みつりんふぁんくらぶ

観たものについてのメモ。解体的です

パドルの子

パドルの子

パドルの子

最近新生活で心が疲弊してるから本を読もうと頑張っている。久々に小説を読んだ。
作者はこれが処女作なんだっけな。脚本家志望の経歴があるだけに小説というよりは映像向けの作品だなと思った。

新海誠好きなの?

新海誠のことそんなに知らないけど、思春期の爽やかさとどろりまで行かない湿ったような鬱屈さが新海誠の武器だと勝手に思ってて、この作品も同じような感覚あった。似てるねーとか新海誠っぽいね!とかそういうことではなく、ほのかに匂いを感じる。
私は新海誠好きでも嫌いでもないです。

最初文章がちょっと痛くて軽すぎてしんどかったけど、転がものすごい速度と密度で走っていくから面食らった。300ページ強だけど「おもしろいかもしれない」と思ったのは200ページ過ぎてから。おそらく読み進めていったら段々三輪と水原の関係性について疑問を持ち始めると思うんだけど、その解け方が怒涛の勢いだった。
多分2週して補完されるようになってて、読み直して確認しなきゃ!っていう伏線がわかりやすく散りばめられてたんだけどひさびさにフィクションの本読んだからそこまでの力が出ないので今回は1週に留めとくことにする。積ん読を減らしていかないと…

タイトルの回収はきっちりされてるんだけど、作品自体がパドルしてる(?)から、そういう面で見たら読者はみんなパドルの子だなと思いました。読者の違和感をこんなに顕著に生み出すことってありそうでなかったよなと思った。作品の性質上読者が「え?」って思ったとしても違和感ないような体で話は進んでいくから、そういう演出が映像向けっぽいなーと思った。




▽2週目の私に注目して読んでほしいポイントのメモ(ネタバレ)



・「パドルの子」が生まれる過程がよくわからなかった。

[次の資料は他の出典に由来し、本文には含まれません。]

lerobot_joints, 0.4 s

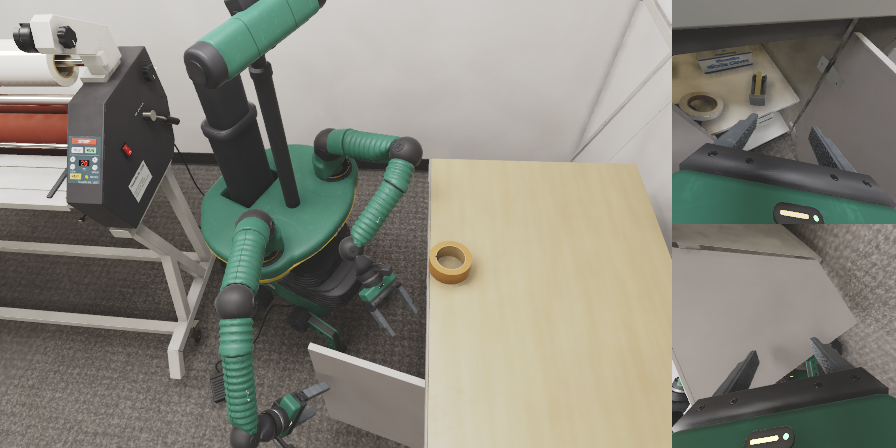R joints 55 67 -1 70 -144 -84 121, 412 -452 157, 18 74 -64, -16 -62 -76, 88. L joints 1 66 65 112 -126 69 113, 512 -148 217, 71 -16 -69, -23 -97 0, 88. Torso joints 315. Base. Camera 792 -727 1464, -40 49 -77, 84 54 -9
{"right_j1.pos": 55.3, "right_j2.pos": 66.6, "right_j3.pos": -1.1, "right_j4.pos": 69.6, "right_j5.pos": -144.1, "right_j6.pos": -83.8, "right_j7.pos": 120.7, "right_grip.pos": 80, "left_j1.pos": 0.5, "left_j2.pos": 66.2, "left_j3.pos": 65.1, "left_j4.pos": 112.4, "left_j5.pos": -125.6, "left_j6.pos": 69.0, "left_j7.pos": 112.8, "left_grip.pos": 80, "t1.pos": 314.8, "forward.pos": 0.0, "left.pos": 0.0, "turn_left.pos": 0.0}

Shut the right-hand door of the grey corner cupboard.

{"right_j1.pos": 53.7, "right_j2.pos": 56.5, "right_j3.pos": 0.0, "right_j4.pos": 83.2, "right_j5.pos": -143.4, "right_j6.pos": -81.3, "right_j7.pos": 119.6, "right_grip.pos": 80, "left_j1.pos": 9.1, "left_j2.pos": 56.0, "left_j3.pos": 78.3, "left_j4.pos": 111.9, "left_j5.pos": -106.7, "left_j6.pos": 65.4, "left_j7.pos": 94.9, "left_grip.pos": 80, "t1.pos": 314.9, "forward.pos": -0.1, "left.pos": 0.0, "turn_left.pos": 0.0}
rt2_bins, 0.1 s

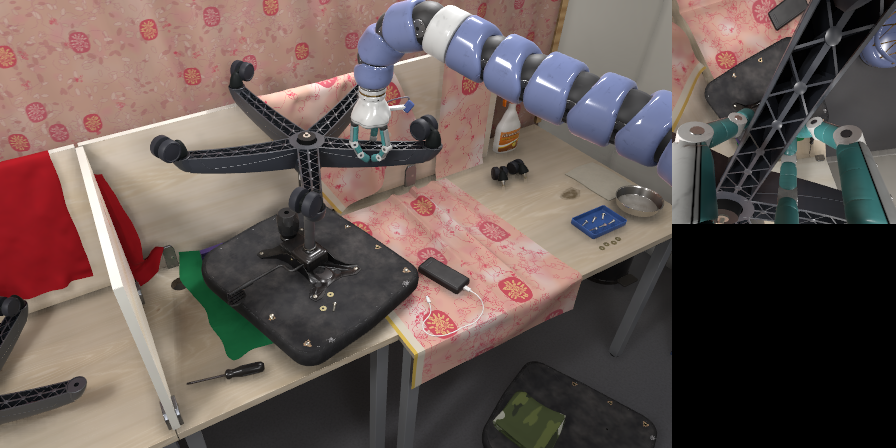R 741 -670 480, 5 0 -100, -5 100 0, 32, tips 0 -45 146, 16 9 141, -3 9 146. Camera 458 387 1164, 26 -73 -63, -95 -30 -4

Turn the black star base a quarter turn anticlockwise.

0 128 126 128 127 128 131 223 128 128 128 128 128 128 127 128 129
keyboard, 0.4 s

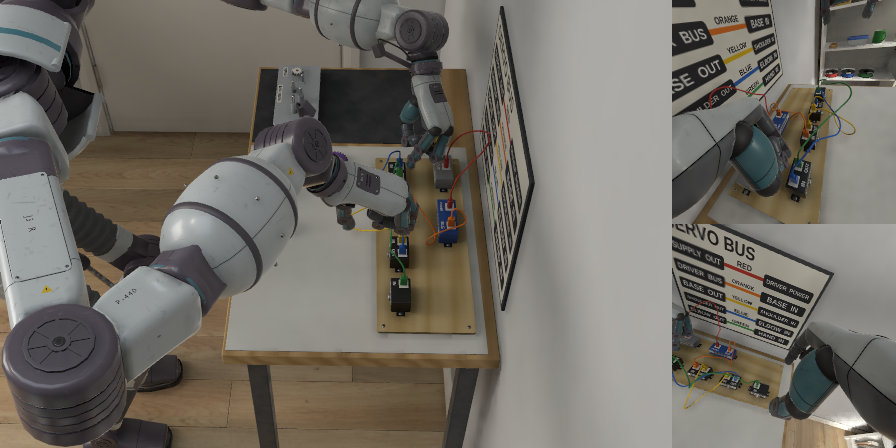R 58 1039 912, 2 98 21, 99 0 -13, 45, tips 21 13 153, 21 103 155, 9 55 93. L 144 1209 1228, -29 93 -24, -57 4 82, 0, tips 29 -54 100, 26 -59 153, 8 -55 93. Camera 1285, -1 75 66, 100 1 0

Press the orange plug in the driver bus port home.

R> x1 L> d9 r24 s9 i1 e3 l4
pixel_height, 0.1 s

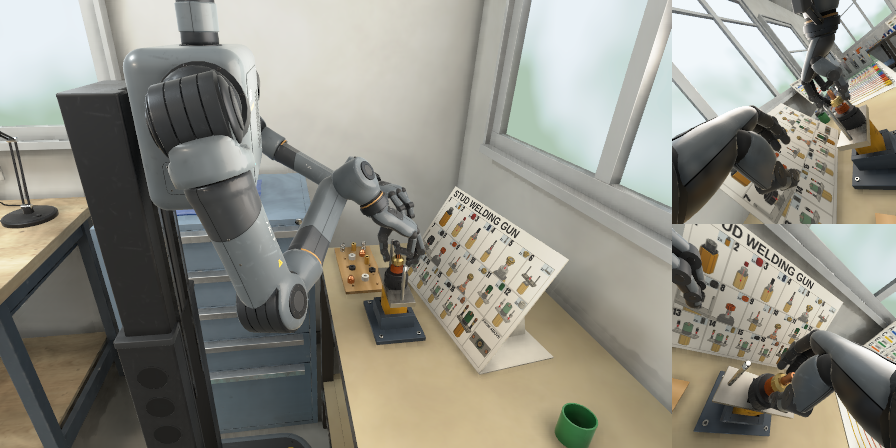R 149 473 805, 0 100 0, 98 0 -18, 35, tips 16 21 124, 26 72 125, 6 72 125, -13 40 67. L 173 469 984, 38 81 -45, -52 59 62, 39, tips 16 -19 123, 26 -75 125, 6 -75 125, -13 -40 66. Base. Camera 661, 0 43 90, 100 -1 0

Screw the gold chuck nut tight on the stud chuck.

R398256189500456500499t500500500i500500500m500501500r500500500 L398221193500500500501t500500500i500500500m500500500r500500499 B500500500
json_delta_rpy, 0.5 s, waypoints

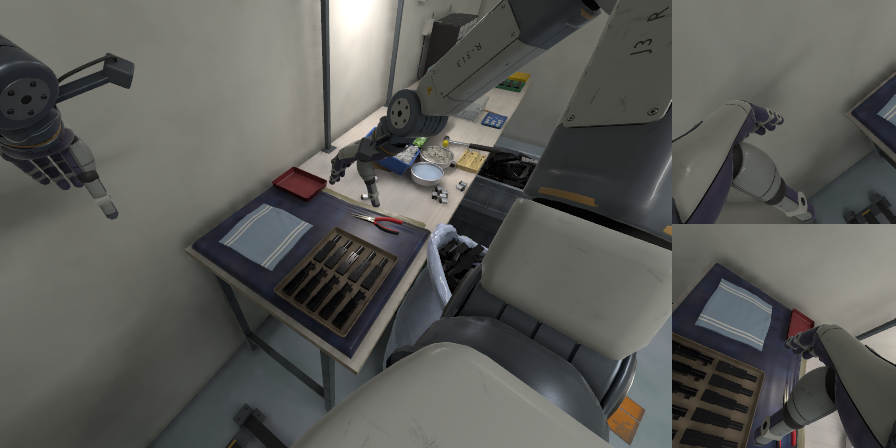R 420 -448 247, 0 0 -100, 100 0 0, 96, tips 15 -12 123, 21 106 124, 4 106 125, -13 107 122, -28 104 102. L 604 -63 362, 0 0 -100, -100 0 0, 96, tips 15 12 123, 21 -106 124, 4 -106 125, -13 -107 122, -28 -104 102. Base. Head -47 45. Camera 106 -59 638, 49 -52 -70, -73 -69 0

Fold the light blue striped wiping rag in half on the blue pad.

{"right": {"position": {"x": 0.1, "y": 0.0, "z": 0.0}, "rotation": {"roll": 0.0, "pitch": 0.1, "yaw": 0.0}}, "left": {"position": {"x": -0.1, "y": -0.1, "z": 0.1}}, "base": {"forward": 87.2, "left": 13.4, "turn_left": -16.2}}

状況説明のところだけ何回か読み直したんだけどやっぱりわからなかった。
溺れた三輪が生き延びたいと思ったから水原を生き返らせたのか、パドルの仕組みに気づいた水原を生き返らせたいと思った三輪がパドル発見後に水原を生き返らせたのかの動機が1週目では理解できなかった。

・パドル消失後のご都合主義世界が出来上がった仕組み。なにか理由があったのか。水原が虹と一緒にご都合主義世界を作って消えたのか?

・三輪父が水泳部に変わった理由。なんで天文じゃダメだったの?「屋上フェチだから」で済ましていいの?

・「三輪のパドルの子」は文字通りに捉えて大丈夫?水難事故で行方不明になった水原とパドルによって再構築された水原は本当の意味で同一人物なの(これは小林、三輪母にもいえる)?もしそうであれば「三輪の」って修飾いらなくない?パドルによって変えられた世界を変えたと認知できるのは変えた者のみだから「三輪の」なのかな。

3割斜め読みだったから取りこぼしがありそうなんだよなー。話忘れた頃に読み直したくなるとは思うからそん時にこれ見直してから臨みます。